Starfall (The Fables of Chaos Book 1)
Page 32
Isec had already had to order the discontinuation of all the celebrations in the city after the prince’s maiming, and organise the city watch to maintain the peace while also ensuring the protection of the royal families back inside the fortress.
The stress had left Isec with a splitting headache, as if a hammer were repeatedly bashing him in the temple.
“I spoke the truth, father! I did what I had to do!” Wesley said, breaking the silence he had maintained since injuring the prince. His eyes were bloodshot from crying and liquid ran from the boy’s nose, like that of a bubbling child.
Tobius arose suddenly and was mere inches away from Wesley; Isec was half expecting the king to strike his son, but he didn’t.
“This wasn’t some lowborn thug you injured, boy! You cleaved the arm off the prince of fucking Ashen!” Tobius barked.
“He took her from me!” Wesley snapped back.
“Oh, for fuck’s sake! So, you lost your favourite cunt to play with! I’ll get you another!”
Isec could not help but sneer at the king’s words yet did well to hide it from sight. The last thing he wanted was Tobius going after him as well.
Tobius continued spouting his fiery words while pacing back and forth. “I found you a young, fertile princess who happened to be from Alyria’s most powerful family. But instead, you decide to attack her brother and fuck her sister-by-law! Were you dropped on your head as a babe, boy?”
Wesley shook his head from side to side, weeping into his hands. “I…I’m sorry, father.”
The king fell back into his throne, clenching his fists on the armrests. He looked away from his son as he spoke more calmly this time. “Now, we’ve lost everything. Emery leaves for Dawnhill with his miserable family. Our new alliance is all but terminated. The king wants you tried and locked away and I’d have half a mind to do as he says!”

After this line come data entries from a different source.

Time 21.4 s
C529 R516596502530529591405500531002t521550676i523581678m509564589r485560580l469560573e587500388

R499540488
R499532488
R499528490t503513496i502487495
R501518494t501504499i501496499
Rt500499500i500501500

Wesley did not reply. Sen Dorval remained at his post, silent as a corpse.
Isec stepped in. “Surely, we can claim it was some sort of accident?” The king listened intently as Isec spoke. “We would need to bribe the herald in order to have him testify that it was only part of the duel, that the victor had not yet been officially called.”

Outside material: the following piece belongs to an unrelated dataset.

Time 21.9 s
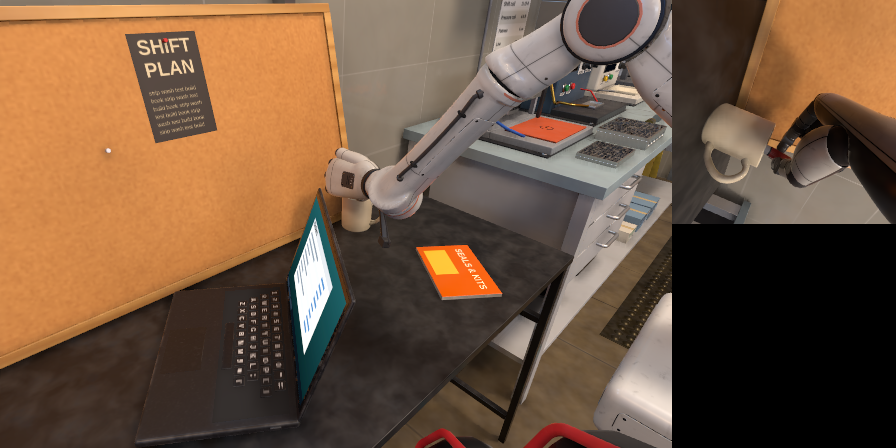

“Threatening the herald would be more sufficient to maintain his silence, I’d bet,” Tobius said. “Fear speaks louder than money.”

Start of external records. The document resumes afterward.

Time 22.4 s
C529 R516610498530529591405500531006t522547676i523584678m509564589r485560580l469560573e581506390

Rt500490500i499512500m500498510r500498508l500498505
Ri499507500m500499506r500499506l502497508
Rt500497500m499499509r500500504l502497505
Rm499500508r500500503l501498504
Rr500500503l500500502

“However… I doubt King Emery would settle for that,” Isec added. “We all heard the judgement. We saw it with our own eyes.”
“That we did,” Tobius said, glaring back at his son.
“And yet the prince lost an arm.”
“That he did.”
“What of my wife…Ciana?” Wesley chimed in.
Isec had been wondering the same thing. The Blacktrees were leaving the city as they spoke, with good reason. Petir was in bad shape after his maiming, and Emery wanted his kin out of Caldaea. Who could blame him?
But it begged the question of what was to happen with the new marriage.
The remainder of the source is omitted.